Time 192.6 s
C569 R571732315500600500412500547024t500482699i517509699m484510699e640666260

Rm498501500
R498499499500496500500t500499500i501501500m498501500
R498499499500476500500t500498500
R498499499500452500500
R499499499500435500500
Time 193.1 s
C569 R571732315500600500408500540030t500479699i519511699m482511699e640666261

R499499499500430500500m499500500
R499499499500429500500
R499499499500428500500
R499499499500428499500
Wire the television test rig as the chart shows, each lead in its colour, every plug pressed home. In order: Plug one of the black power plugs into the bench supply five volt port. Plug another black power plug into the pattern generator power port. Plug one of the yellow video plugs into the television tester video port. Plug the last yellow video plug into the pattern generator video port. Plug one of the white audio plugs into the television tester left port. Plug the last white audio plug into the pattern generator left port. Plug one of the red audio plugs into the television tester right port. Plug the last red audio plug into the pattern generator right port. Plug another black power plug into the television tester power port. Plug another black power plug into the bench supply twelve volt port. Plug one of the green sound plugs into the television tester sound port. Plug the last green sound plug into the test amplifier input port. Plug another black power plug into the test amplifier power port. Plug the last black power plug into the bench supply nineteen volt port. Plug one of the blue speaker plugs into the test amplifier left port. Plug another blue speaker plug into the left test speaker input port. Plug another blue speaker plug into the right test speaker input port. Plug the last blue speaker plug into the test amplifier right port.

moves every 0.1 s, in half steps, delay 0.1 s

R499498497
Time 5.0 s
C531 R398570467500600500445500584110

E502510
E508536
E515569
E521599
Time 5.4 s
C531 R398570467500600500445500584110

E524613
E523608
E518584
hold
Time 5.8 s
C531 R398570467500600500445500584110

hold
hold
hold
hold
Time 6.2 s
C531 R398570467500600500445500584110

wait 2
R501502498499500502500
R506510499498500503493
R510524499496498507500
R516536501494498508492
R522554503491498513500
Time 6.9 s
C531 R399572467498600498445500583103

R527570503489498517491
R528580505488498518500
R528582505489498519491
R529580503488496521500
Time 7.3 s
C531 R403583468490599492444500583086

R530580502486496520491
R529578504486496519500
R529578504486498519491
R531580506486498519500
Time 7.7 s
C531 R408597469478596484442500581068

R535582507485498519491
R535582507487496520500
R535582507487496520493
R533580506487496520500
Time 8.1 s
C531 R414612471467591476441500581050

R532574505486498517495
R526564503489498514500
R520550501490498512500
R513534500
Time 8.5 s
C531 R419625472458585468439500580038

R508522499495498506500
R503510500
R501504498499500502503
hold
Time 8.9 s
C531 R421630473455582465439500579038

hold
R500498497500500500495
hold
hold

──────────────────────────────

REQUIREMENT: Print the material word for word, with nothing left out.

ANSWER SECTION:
Time 192.6 s
C569 R571732315500600500412500547024t500482699i517509699m484510699e640666260

Rm498501500
R498499499500496500500t500499500i501501500m498501500
R498499499500476500500t500498500
R498499499500452500500
R499499499500435500500
Time 193.1 s
C569 R571732315500600500408500540030t500479699i519511699m482511699e640666261

R499499499500430500500m499500500
R499499499500429500500
R499499499500428500500
R499499499500428499500
Wire the television test rig as the chart shows, each lead in its colour, every plug pressed home. In order: Plug one of the black power plugs into the bench supply five volt port. Plug another black power plug into the pattern generator power port. Plug one of the yellow video plugs into the television tester video port. Plug the last yellow video plug into the pattern generator video port. Plug one of the white audio plugs into the television tester left port. Plug the last white audio plug into the pattern generator left port. Plug one of the red audio plugs into the television tester right port. Plug the last red audio plug into the pattern generator right port. Plug another black power plug into the television tester power port. Plug another black power plug into the bench supply twelve volt port. Plug one of the green sound plugs into the television tester sound port. Plug the last green sound plug into the test amplifier input port. Plug another black power plug into the test amplifier power port. Plug the last black power plug into the bench supply nineteen volt port. Plug one of the blue speaker plugs into the test amplifier left port. Plug another blue speaker plug into the left test speaker input port. Plug another blue speaker plug into the right test speaker input port. Plug the last blue speaker plug into the test amplifier right port.

moves every 0.1 s, in half steps, delay 0.1 s

R499498497
Time 5.0 s
C531 R398570467500600500445500584110

E502510
E508536
E515569
E521599
Time 5.4 s
C531 R398570467500600500445500584110

E524613
E523608
E518584
hold
Time 5.8 s
C531 R398570467500600500445500584110

hold
hold
hold
hold
Time 6.2 s
C531 R398570467500600500445500584110

wait 2
R501502498499500502500
R506510499498500503493
R510524499496498507500
R516536501494498508492
R522554503491498513500
Time 6.9 s
C531 R399572467498600498445500583103

R527570503489498517491
R528580505488498518500
R528582505489498519491
R529580503488496521500
Time 7.3 s
C531 R403583468490599492444500583086

R530580502486496520491
R529578504486496519500
R529578504486498519491
R531580506486498519500
Time 7.7 s
C531 R408597469478596484442500581068

R535582507485498519491
R535582507487496520500
R535582507487496520493
R533580506487496520500
Time 8.1 s
C531 R414612471467591476441500581050

R532574505486498517495
R526564503489498514500
R520550501490498512500
R513534500
Time 8.5 s
C531 R419625472458585468439500580038

R508522499495498506500
R503510500
R501504498499500502503
hold
Time 8.9 s
C531 R421630473455582465439500579038

hold
R500498497500500500495
hold
hold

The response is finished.